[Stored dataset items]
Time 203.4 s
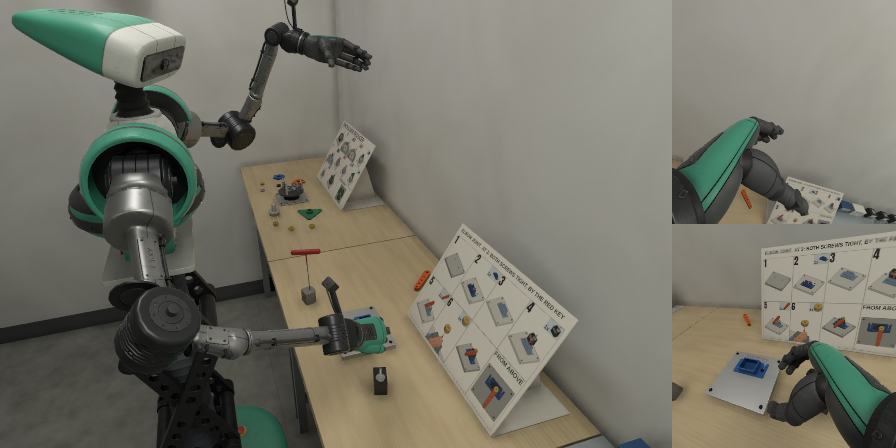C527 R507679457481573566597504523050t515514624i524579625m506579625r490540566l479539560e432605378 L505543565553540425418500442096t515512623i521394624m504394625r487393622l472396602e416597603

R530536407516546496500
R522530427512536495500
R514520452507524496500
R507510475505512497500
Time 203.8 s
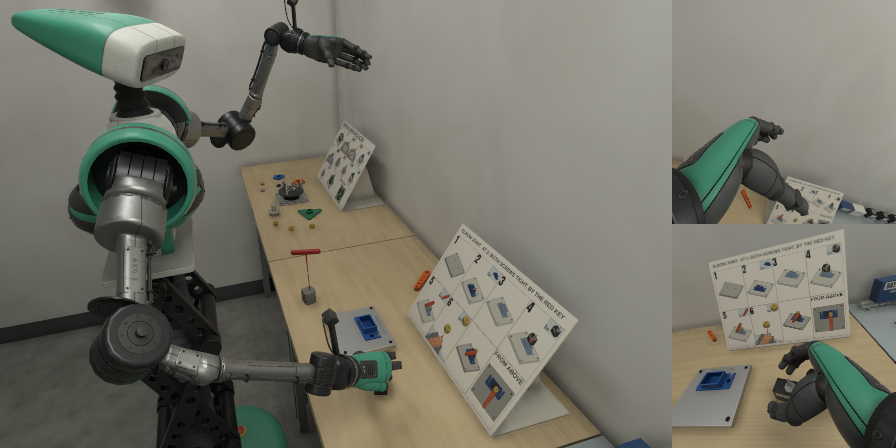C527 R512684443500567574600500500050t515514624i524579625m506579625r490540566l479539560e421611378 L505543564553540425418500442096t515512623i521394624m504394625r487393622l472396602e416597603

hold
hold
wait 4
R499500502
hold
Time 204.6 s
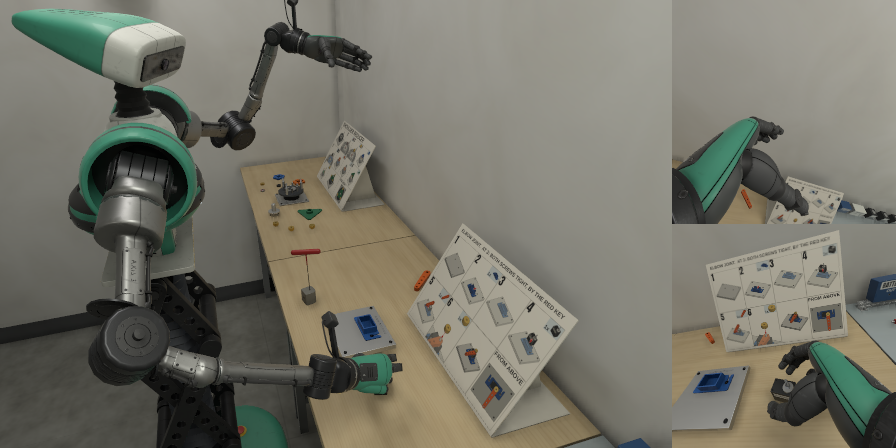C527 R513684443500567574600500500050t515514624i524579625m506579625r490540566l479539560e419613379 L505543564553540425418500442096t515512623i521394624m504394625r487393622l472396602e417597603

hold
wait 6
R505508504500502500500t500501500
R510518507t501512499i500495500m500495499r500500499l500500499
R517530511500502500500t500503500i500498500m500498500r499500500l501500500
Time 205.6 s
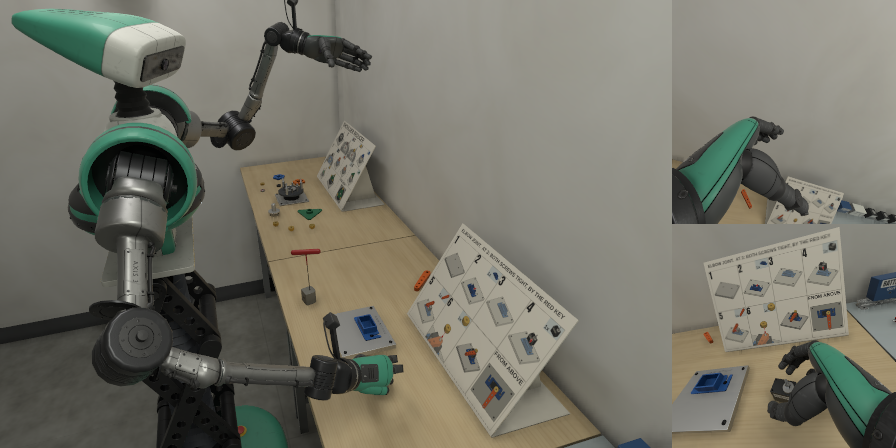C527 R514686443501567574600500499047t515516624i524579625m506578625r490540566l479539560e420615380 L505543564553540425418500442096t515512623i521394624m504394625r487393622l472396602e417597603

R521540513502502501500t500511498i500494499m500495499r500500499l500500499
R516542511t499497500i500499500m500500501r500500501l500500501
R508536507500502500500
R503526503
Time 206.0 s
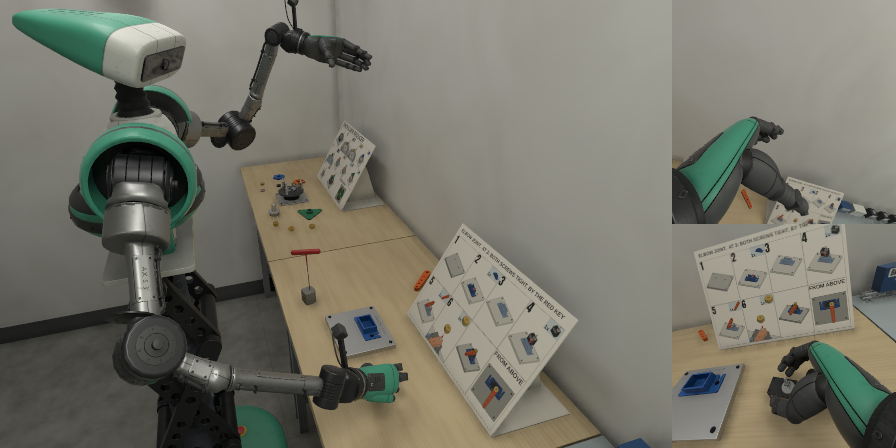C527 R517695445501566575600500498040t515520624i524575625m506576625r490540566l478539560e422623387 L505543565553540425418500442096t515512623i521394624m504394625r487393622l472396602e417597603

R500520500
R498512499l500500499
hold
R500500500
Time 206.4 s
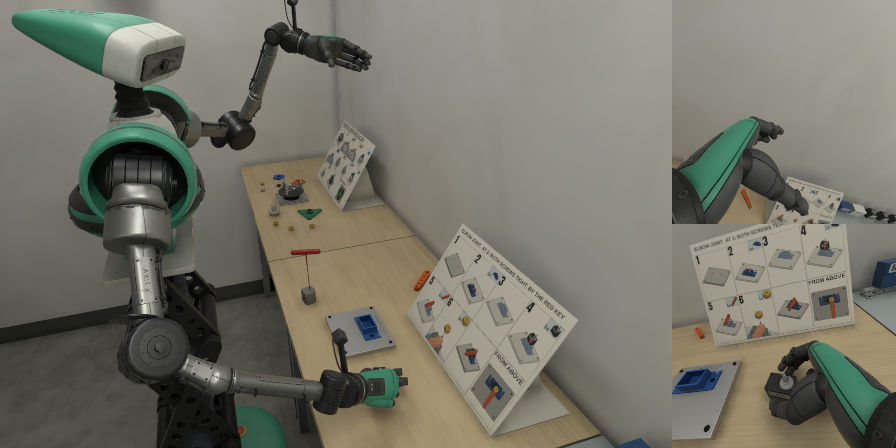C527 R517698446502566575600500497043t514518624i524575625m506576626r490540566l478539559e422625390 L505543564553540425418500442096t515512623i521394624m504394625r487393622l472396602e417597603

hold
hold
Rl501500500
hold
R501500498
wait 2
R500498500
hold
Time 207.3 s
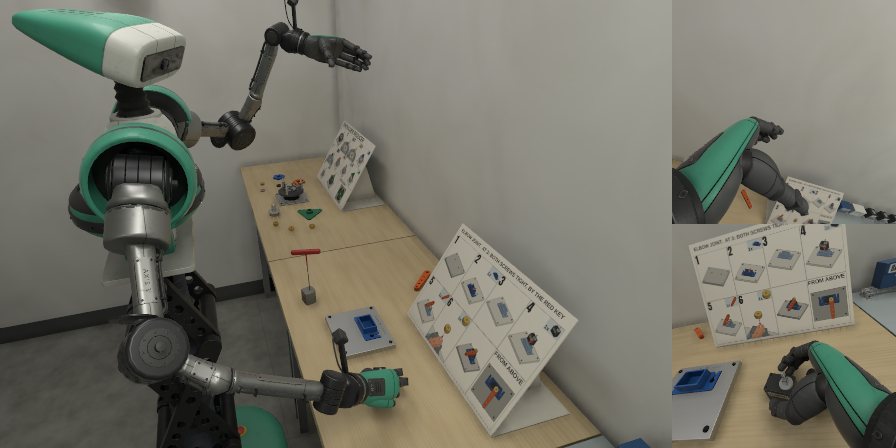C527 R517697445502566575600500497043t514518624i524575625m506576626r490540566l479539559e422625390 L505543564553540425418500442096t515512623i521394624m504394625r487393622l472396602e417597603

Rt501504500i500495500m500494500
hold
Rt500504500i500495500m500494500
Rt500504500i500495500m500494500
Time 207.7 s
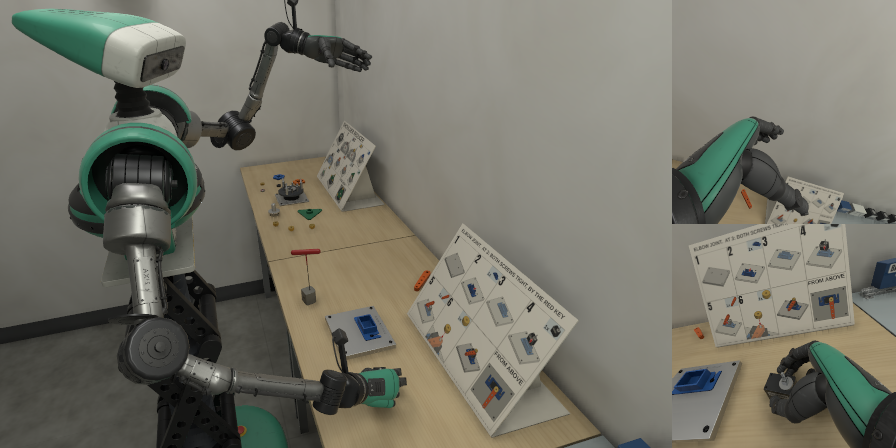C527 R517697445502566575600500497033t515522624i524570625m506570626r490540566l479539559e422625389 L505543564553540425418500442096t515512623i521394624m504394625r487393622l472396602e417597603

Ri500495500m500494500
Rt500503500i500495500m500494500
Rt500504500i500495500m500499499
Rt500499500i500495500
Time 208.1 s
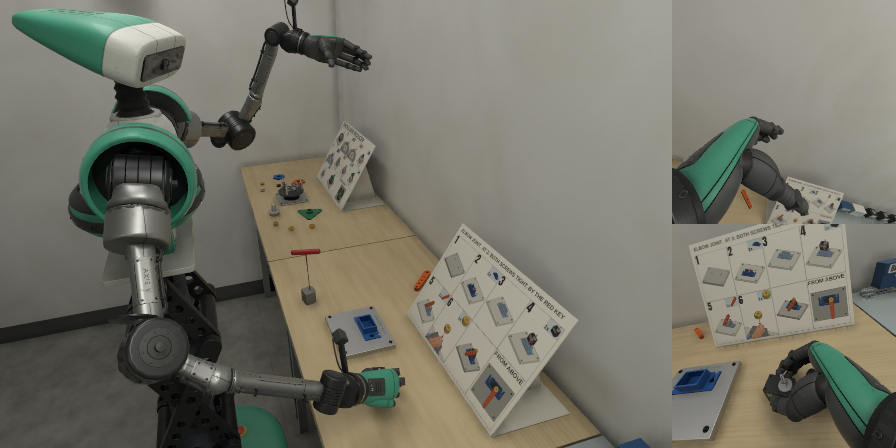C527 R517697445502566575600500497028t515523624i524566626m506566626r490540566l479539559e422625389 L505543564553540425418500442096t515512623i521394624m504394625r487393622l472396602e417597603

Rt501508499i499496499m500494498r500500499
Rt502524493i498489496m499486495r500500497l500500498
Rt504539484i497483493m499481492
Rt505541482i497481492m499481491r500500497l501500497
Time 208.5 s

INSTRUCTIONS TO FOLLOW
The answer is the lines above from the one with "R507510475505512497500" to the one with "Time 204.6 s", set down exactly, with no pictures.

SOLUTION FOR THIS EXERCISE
R507510475505512497500
Time 203.8 s
C527 R512684443500567574600500500050t515514624i524579625m506579625r490540566l479539560e421611378 L505543564553540425418500442096t515512623i521394624m504394625r487393622l472396602e416597603

hold
hold
wait 4
R499500502
hold
Time 204.6 s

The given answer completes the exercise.